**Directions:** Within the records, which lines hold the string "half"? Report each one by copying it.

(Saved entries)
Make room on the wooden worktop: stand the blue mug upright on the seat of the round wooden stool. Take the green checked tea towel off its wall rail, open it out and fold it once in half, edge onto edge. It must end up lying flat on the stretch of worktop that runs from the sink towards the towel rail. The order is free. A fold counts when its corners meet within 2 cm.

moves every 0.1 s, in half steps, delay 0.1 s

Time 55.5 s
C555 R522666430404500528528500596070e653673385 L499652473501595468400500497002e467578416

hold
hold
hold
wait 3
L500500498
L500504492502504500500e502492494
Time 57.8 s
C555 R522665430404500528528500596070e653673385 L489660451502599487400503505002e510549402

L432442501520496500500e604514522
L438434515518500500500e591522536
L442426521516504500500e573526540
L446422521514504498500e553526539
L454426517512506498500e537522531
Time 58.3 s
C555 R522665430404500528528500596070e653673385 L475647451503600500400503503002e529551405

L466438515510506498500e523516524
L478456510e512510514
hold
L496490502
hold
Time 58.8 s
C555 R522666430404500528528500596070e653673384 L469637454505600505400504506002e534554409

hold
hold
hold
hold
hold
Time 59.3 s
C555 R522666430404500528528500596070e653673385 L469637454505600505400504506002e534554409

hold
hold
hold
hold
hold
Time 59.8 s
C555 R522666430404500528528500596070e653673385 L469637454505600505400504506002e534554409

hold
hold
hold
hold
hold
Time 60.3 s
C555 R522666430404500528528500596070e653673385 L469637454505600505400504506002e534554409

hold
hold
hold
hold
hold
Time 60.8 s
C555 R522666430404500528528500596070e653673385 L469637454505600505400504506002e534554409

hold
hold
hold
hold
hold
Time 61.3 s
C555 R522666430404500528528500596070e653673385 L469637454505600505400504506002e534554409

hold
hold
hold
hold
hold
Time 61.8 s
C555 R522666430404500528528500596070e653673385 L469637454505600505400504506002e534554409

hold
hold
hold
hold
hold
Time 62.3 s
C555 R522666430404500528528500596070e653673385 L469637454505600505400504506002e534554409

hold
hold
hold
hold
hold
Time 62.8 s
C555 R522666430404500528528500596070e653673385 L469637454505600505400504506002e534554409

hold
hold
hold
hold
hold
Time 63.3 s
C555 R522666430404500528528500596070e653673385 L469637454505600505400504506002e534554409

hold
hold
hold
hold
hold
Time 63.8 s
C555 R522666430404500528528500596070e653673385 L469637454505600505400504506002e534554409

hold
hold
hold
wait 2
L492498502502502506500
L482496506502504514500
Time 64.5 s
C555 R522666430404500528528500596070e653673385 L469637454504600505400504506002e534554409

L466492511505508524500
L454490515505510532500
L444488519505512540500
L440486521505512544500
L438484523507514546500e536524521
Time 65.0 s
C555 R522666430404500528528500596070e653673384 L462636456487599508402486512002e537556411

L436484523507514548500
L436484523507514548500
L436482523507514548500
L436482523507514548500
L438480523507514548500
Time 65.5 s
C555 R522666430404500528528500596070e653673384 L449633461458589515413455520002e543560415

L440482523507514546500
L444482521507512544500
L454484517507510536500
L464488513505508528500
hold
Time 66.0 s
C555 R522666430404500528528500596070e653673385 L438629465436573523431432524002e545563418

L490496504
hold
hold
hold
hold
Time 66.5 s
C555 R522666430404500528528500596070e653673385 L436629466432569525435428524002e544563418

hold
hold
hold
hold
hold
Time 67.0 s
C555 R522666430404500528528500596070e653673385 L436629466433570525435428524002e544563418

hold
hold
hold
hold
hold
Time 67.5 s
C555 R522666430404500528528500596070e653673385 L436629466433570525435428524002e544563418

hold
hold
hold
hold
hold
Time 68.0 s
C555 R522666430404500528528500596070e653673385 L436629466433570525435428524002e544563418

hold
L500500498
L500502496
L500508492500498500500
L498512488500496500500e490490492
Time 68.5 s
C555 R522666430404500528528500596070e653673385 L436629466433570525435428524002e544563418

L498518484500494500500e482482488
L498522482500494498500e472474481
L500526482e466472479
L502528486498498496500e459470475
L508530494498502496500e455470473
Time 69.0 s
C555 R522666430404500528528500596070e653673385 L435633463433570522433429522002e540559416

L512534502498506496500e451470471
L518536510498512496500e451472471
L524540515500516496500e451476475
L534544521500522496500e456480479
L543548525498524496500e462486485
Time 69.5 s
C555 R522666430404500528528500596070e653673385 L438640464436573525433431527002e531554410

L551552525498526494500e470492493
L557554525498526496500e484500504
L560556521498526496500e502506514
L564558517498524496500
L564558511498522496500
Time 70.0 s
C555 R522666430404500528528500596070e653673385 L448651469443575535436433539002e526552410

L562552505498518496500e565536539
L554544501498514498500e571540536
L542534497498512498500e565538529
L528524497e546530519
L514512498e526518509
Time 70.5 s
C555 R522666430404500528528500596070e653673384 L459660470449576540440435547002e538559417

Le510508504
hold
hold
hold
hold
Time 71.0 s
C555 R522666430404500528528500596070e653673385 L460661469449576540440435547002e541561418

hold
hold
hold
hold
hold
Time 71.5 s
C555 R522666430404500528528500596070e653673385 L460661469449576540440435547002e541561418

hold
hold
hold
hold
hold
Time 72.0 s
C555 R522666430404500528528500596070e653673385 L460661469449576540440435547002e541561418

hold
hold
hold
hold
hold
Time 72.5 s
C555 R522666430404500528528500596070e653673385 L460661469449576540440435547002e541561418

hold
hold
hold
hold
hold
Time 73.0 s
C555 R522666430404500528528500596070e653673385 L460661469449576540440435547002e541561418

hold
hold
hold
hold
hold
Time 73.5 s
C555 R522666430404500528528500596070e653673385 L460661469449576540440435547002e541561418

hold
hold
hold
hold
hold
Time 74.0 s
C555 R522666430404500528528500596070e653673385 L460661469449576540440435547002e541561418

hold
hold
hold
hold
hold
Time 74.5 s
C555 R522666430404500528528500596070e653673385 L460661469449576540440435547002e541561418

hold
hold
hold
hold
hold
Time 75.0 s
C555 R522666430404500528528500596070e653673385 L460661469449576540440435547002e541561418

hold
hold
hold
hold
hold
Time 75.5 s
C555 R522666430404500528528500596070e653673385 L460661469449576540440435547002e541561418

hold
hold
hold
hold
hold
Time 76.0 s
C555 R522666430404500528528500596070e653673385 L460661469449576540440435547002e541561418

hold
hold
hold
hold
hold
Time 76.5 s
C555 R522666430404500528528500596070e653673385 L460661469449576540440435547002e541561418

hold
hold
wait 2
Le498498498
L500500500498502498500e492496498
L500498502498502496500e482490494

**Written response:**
Make room on the wooden worktop: stand the blue mug upright on the seat of the round wooden stool. Take the green checked tea towel off its wall rail, open it out and fold it once in half, edge onto edge. It must end up lying flat on the stretch of worktop that runs from the sink towards the towel rail. The order is free. A fold counts when its corners meet within 2 cm.
moves every 0.1 s, in half steps, delay 0.1 s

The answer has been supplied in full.